Dataset is assumed to be of constant size.

Parameters

dataset (Dataset) – this could be an instance of subclass of Dataset or other python object which implemented __len__ for BatchSampler to get indices of samples.
batch_size (int) – sample size of each mini-batch.
num_replicas (int, optional) – process number in distributed training. If num_replicas is None, num_replicas will be retrieved from ParallelEnv . Default None.
rank (int, optional) – the rank of the current process among num_replicas processes. If rank is None, rank is retrieved from ParallelEnv. Default None.
shuffle (bool, optional) – whether to shuffle indices order before generating batch indices. Default False.
drop_last (bool, optional) – whether drop the last incomplete(less than a mini-batch) batch dataset size. Default False.

Returns

DistributedBatchSampler, return an iterable object for indices iterating.

Examples

>>> import numpy as np

>>> from paddle.io import Dataset, DistributedBatchSampler

>>> # init with dataset
>>> class RandomDataset(Dataset):  # type: ignore[type-arg]
...     def __init__(self, num_samples):
...         self.num_samples = num_samples
...
...     def __getitem__(self, idx):
...         image = np.random.random([784]).astype('float32')
...         label = np.random.randint(0, 9, (1, )).astype('int64')
...         return image, label
...
...     def __len__(self):
...         return self.num_samples
...
>>> dataset = RandomDataset(100)
>>> sampler = DistributedBatchSampler(dataset, batch_size=64)

>>> for data in sampler:
...     # do something
...     break

set_epoch ( epoch: int ) → None set_epoch¶

Sets the epoch number. When shuffle=True, this number is used as seeds of random numbers. By default, users may not set this, all replicas (workers) use a different random ordering for each epoch. If set same number at each epoch, this sampler will yield the same ordering at all epochs.
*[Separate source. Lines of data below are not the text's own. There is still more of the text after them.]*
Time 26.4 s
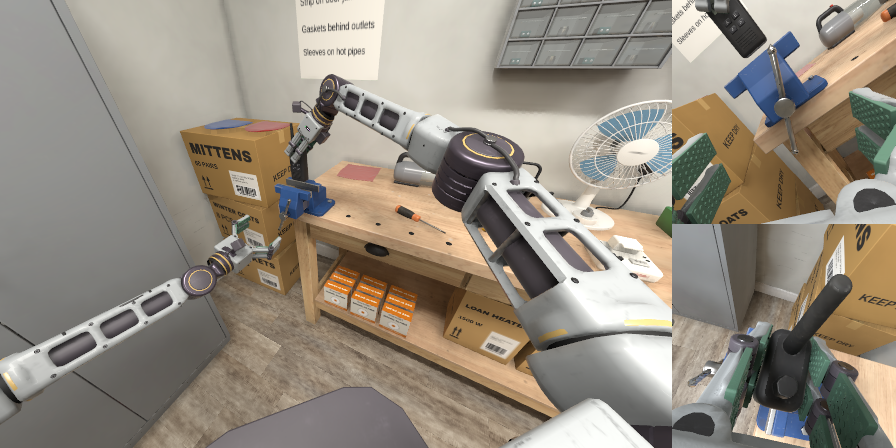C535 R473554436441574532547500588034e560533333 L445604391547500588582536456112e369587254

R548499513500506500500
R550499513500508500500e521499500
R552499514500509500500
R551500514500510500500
Parameters: epoch (int) – Epoch number.

Examples

>>> import numpy as np

>>> from paddle.io import Dataset, DistributedBatchSampler

>>> # init with dataset
>>> class RandomDataset(Dataset):  # type: ignore[type-arg]
...     def __init__(self, num_samples):
...         self.num_samples = num_samples
...
...     def __getitem__(self, idx):
...         image = np.random.random([784]).astype('float32')
...         label = np.random.randint(0, 9, (1, )).astype('int64')
...         return image, label
...
...     def __len__(self):
...         return self.num_samples
...
>>> dataset = RandomDataset(100)
>>> sampler = DistributedBatchSampler(dataset, batch_size=64)

>>> for epoch in range(10):
...     sampler.set_epoch(epoch)